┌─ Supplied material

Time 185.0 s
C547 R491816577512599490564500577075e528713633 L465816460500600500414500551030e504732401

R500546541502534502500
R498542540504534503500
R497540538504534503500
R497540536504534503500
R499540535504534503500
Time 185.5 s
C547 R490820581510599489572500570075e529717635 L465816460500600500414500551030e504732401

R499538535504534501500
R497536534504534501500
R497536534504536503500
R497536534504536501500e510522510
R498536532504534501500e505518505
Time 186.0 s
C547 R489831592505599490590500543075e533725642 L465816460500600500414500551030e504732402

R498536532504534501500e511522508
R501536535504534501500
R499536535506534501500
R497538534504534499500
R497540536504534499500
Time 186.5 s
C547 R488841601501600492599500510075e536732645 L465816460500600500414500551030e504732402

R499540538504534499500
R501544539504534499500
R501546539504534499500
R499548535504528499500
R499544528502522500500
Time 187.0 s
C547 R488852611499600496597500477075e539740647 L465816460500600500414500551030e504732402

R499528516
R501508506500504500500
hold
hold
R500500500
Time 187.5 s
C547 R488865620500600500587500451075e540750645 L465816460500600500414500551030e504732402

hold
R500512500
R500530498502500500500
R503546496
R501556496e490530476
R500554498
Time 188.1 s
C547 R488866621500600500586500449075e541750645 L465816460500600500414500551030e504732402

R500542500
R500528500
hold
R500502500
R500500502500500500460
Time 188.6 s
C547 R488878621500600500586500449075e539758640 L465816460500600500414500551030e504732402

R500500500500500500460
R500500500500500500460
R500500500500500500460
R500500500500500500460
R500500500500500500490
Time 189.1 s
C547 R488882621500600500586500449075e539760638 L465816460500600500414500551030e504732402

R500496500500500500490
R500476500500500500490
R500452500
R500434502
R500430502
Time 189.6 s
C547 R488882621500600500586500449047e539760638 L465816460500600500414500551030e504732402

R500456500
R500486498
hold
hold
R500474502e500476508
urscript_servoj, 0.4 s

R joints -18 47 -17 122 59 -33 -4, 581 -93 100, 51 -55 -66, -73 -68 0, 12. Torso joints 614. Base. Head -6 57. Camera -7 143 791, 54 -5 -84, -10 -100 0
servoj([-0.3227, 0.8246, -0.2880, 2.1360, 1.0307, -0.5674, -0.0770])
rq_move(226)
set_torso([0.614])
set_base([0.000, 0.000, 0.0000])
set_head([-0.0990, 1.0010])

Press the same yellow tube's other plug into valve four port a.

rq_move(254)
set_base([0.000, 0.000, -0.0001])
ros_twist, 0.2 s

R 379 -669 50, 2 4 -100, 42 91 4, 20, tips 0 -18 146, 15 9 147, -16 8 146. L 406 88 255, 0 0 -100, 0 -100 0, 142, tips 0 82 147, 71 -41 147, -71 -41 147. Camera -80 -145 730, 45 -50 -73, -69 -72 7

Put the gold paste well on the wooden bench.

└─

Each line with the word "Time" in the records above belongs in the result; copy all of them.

Time 185.0 s
Time 185.5 s
Time 186.0 s
Time 186.5 s
Time 187.0 s
Time 187.5 s
Time 188.1 s
Time 188.6 s
Time 189.1 s
Time 189.6 s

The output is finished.